In the end, it’s all about you, how comfortable you are with yourself. You can say all the above till the stars fall and it won’t make any kind of real difference to me or anyone in here. We’re not the ones you’re really arguing with anyway. That’s the conversation you’re having with yourself.

Your life, your choice, your consequences.
 
Ok, I don't think I have many arguments left :lol: It's just that I personally don't see what's so bad about keeping it to myself. I'm not dating girls or anything, I'm just not open about one part of my life. This way is easier for me, and I feel more confortable this way.
 
Look, no matter how different the circumstances surrounding coming out are for all of us, two things are pretty constant, First, that the only person who kept us in the closet was ourselves, and that eventually we all came out in order to build an honest foundation for our lives.
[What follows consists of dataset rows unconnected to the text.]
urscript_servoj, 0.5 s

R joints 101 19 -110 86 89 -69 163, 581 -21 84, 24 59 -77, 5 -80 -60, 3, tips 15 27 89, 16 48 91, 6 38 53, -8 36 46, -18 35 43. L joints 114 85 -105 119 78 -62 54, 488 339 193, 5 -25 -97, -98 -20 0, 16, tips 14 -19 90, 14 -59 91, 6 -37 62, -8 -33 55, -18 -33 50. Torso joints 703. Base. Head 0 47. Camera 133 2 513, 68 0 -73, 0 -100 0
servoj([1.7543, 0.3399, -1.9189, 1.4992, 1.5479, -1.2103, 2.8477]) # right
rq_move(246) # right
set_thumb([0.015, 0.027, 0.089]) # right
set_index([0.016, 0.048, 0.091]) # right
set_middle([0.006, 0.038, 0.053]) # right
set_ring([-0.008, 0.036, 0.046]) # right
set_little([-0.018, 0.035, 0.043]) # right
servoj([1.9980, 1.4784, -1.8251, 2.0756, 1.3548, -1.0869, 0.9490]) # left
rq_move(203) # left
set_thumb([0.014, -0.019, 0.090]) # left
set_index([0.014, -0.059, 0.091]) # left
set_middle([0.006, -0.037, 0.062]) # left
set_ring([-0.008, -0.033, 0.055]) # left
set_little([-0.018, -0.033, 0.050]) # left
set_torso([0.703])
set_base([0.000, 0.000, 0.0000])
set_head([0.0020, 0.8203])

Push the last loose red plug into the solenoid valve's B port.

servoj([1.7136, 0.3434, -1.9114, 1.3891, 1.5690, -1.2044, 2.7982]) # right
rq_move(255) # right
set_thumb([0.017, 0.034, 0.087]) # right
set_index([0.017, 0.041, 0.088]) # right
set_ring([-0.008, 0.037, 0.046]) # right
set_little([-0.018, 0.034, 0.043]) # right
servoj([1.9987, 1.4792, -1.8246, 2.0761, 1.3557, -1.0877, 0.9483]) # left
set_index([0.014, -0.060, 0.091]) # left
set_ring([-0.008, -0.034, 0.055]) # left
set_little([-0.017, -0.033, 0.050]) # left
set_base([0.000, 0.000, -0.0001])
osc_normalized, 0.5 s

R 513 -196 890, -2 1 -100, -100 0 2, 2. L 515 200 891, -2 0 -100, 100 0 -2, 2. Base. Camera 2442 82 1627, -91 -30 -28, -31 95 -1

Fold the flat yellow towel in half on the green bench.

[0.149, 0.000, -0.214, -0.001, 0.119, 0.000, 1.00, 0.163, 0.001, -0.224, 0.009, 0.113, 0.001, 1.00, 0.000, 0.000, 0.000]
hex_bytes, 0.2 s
I don’t think any of us can ever realize the peace of mind and happiness we deserve, unless we can live our lives, openly, honestly, just like everyone else – and the only people keeping us from that would be ourselves.

For some guys, it’s easier than for others; and for some guys, the reactions are easier than they are for others. But in the end, it’s about honesty, with ourselves, and the people we care about, and the freedom that gives us.

You may not be at the point where you’re comfortable enough to come out. That’s fine. Most of us have been there. But that doesn’t mean that coming out is overrated; it means that you haven’t reached the point where the balance between honesty and fear has tipped towards honesty yet.

It doesn’t mean there’s something wrong or bad about you, it’s just a thing – and when you do get there, we’ll still be here to talk you off the ledge.